Though spam has been around since almost the beginning of email, it started to evolve in the 2010s to something far more malicious. The days of the Nigerian Prince email scams were long behind us. Now, there is a whole network of shadowy online hackers that leverage phishing to break into cloud-email accounts and a dark-web ecosystem that allows them to monetize those scams. Everyone, from individuals to the largest companies, is experiencing the attacks and seeing the risk.
The anti-spam solutions built were not designed well to block phishing. They relied on some natural language processing, but mostly rely on mass-senders and static block-lists. This is no longer efficient for phishing that is much more targeted by nature and leverages sophisticated obfuscation techniques specifically designed to trick the user and bypass the security layers.

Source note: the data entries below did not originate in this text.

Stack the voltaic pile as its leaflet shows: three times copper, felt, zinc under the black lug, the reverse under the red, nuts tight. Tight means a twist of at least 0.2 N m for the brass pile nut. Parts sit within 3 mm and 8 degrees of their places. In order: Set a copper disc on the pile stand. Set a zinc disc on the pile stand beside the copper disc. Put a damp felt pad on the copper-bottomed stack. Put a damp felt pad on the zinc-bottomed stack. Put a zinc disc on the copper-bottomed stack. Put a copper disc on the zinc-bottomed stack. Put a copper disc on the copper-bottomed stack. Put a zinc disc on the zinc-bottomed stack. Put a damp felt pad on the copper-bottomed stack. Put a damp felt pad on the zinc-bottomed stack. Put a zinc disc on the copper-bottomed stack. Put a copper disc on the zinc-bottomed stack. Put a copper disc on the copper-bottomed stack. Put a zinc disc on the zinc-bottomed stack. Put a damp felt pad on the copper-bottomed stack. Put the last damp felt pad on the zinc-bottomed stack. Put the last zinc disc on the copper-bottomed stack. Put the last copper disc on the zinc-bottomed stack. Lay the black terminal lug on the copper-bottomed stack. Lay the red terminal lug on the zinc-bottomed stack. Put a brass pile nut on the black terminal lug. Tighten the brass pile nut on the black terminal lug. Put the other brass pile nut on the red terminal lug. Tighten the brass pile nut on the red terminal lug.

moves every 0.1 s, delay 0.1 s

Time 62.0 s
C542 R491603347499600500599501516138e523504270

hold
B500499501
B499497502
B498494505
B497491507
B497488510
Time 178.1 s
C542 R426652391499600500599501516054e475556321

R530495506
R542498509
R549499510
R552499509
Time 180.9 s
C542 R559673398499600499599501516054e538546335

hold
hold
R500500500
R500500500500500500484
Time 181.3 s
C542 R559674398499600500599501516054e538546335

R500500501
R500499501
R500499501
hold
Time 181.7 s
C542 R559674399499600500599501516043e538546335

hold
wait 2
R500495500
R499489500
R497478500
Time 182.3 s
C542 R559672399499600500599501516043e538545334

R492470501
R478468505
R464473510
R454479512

More than 90% of all enterprise breaches start with a phishing email, making it by far the predominant method hackers use to infiltrate companies, and it continues to grow to record numbers with another 15% increase in 2020. Despite this, the way that many companies secure their email hasn't changed. Even though most companies have moved to cloud-based email (Microsoft 365 or G-Suite), they still rely on legacy email gateways to secure their email. Despite the failure of this architecture to secure their cloud email and despite the increasing financial cost associated with phishing attacks, many companies are still protecting their email the same way they did when the email was hosted on-premise.
For on-premise email, the email server sat in a data center, protected by a security stack designed specifically for on-premise email. The main security apparatus was a Secure Email Gateway, now commonly referred to as Legacy Email Gateways (LEGs). For on-premise email, LEGs worked well. It utilizes a message transfer agent (MTA) to filter emails and work essentially as an email firewall for inbound email.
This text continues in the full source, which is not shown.